En casa
Salí del vehículo vestida con mi ropa de domingo y abrí el paraguas. El padre de la familia que me albergaba se limitó a sonreír, señaló un edificio de ladrillos rojos y me dijo: “Das Gebaüde dort drüben”. Le di las gracias y contemplé cómo su auto se incorporó de nuevo al tráfico.
Cuando salí de mi hogar en los Estados Unidos para ir a Alemania, creí que no necesitaría la Iglesia, que no notaría dos semanas sin asistir a la reunión sacramental. Sin embargo, sí que lo había notado esos dos últimos fines de semana. Me di cuenta de que me faltaba algo, y ese vacío me hacía acelerar el paso mientras caminaba al edificio que los misioneros que sirven en esta pequeña población alemana me mostraron la noche anterior.

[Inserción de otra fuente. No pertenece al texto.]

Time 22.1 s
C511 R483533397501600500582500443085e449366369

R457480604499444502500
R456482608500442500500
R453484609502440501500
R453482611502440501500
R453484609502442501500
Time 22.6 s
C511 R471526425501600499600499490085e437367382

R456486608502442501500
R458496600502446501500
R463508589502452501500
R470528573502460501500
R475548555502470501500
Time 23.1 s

Cuando llegué a la puerta, un élder la abrió y me hizo una seña para que pasara. La estancia tenía el tamaño aproximado de mi dormitorio y sus muros eran lisos y blanqueados. No había más mobiliario que cuatro filas de sillas y una sencilla mesa de madera en la que se encontraban las bandejas del pan y del agua. Unas cortinas blancas de encaje cubrían las ventanas.

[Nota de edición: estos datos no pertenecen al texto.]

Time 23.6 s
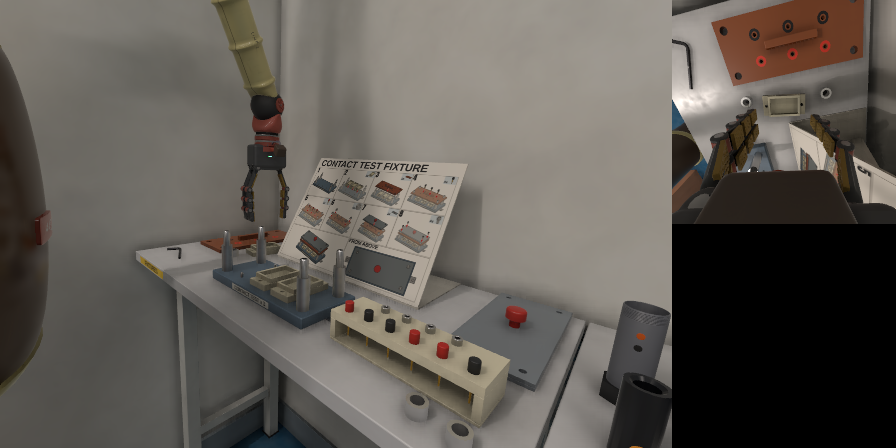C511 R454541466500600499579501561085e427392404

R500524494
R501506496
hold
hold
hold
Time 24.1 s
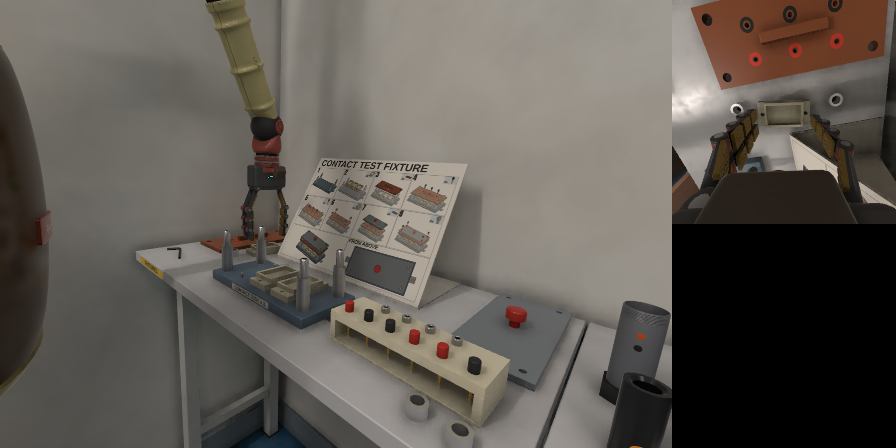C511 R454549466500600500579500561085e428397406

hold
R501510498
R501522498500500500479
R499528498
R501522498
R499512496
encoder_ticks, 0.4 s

Aunque la sala era pequeña y no conocía a las personas que se encontraban en ella, el primer pensamiento que me vino a la mente fue: “Estoy en casa. Estoy en casa”.
Me senté y el servicio dio comienzo. Cantamos “El Espíritu de Dios” (Himnos, Nº 2) con voz alta y clara en alemán, y el corazón se me llenó de gozo al reconocerlo. Ese himno nunca me había llegado al corazón con tanta intensidad.
Me dieron ganas de reír y de bailar y de decir a la gente que caminaba por la calle bajo la lluvia: “¿No se dan cuenta? ¿No se dan cuenta de que esta Iglesia es verdadera? ¿No es maravilloso?”.
Las oraciones sacramentales dieron comienzo e incliné la cabeza para escuchar la conocida oración en alemán. Escuché con mucha atención, atesorando cada palabra. “Estoy en casa. Estoy en casa”.
Se me empezaron a salir las lágrimas a medida que comenzaban a repartir la Santa Cena en una bandeja de plástico. Aunque la congregación era pequeña, el Espíritu se manifestaba con fuerza. Había otras personas que también lloraban. Como nunca, sentía que el Espíritu ardía y rebosaba de gozo en mi pecho.
Miré a través de las cortinas de encaje el oscuro mundo exterior y sonreí en medio de las lágrimas. A miles de kilómetros de distancia de mi familia, sabía que me encontraba en casa en la Iglesia.